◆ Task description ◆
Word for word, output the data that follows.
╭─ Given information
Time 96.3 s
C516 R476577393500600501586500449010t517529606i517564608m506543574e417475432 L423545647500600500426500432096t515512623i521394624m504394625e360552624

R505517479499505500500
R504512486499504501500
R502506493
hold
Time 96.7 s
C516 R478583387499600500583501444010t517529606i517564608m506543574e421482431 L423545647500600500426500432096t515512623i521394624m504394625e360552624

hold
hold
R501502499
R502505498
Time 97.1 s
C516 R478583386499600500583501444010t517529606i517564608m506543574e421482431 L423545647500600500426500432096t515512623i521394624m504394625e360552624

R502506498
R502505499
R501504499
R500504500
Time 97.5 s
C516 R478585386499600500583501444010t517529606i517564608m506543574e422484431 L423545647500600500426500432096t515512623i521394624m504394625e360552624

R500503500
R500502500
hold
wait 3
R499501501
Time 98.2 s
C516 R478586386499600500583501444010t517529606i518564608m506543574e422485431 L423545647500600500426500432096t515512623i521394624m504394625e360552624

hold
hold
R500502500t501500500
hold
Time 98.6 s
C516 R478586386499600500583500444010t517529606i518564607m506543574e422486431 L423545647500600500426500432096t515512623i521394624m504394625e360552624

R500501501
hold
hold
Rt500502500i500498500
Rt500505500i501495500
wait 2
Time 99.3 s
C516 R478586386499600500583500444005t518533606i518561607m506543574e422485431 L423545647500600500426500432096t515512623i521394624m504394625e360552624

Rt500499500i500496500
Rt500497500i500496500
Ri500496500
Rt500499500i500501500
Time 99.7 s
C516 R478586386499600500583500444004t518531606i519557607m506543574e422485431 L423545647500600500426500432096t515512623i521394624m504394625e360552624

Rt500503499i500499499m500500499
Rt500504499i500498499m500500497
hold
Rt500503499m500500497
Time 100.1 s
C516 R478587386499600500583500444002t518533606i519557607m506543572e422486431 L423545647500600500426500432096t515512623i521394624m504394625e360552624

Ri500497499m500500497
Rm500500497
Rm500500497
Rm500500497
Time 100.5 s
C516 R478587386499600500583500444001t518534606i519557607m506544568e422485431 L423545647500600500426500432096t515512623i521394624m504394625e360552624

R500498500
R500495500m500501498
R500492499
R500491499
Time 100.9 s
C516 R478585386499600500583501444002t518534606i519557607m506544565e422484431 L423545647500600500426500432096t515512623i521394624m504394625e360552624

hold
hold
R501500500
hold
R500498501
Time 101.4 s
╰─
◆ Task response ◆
Time 96.3 s
C516 R476577393500600501586500449010t517529606i517564608m506543574e417475432 L423545647500600500426500432096t515512623i521394624m504394625e360552624

R505517479499505500500
R504512486499504501500
R502506493
hold
Time 96.7 s
C516 R478583387499600500583501444010t517529606i517564608m506543574e421482431 L423545647500600500426500432096t515512623i521394624m504394625e360552624

hold
hold
R501502499
R502505498
Time 97.1 s
C516 R478583386499600500583501444010t517529606i517564608m506543574e421482431 L423545647500600500426500432096t515512623i521394624m504394625e360552624

R502506498
R502505499
R501504499
R500504500
Time 97.5 s
C516 R478585386499600500583501444010t517529606i517564608m506543574e422484431 L423545647500600500426500432096t515512623i521394624m504394625e360552624

R500503500
R500502500
hold
wait 3
R499501501
Time 98.2 s
C516 R478586386499600500583501444010t517529606i518564608m506543574e422485431 L423545647500600500426500432096t515512623i521394624m504394625e360552624

hold
hold
R500502500t501500500
hold
Time 98.6 s
C516 R478586386499600500583500444010t517529606i518564607m506543574e422486431 L423545647500600500426500432096t515512623i521394624m504394625e360552624

R500501501
hold
hold
Rt500502500i500498500
Rt500505500i501495500
wait 2
Time 99.3 s
C516 R478586386499600500583500444005t518533606i518561607m506543574e422485431 L423545647500600500426500432096t515512623i521394624m504394625e360552624

Rt500499500i500496500
Rt500497500i500496500
Ri500496500
Rt500499500i500501500
Time 99.7 s
C516 R478586386499600500583500444004t518531606i519557607m506543574e422485431 L423545647500600500426500432096t515512623i521394624m504394625e360552624

Rt500503499i500499499m500500499
Rt500504499i500498499m500500497
hold
Rt500503499m500500497
Time 100.1 s
C516 R478587386499600500583500444002t518533606i519557607m506543572e422486431 L423545647500600500426500432096t515512623i521394624m504394625e360552624

Ri500497499m500500497
Rm500500497
Rm500500497
Rm500500497
Time 100.5 s
C516 R478587386499600500583500444001t518534606i519557607m506544568e422485431 L423545647500600500426500432096t515512623i521394624m504394625e360552624

R500498500
R500495500m500501498
R500492499
R500491499
Time 100.9 s
C516 R478585386499600500583501444002t518534606i519557607m506544565e422484431 L423545647500600500426500432096t515512623i521394624m504394625e360552624

hold
hold
R501500500
hold
R500498501
Time 101.4 s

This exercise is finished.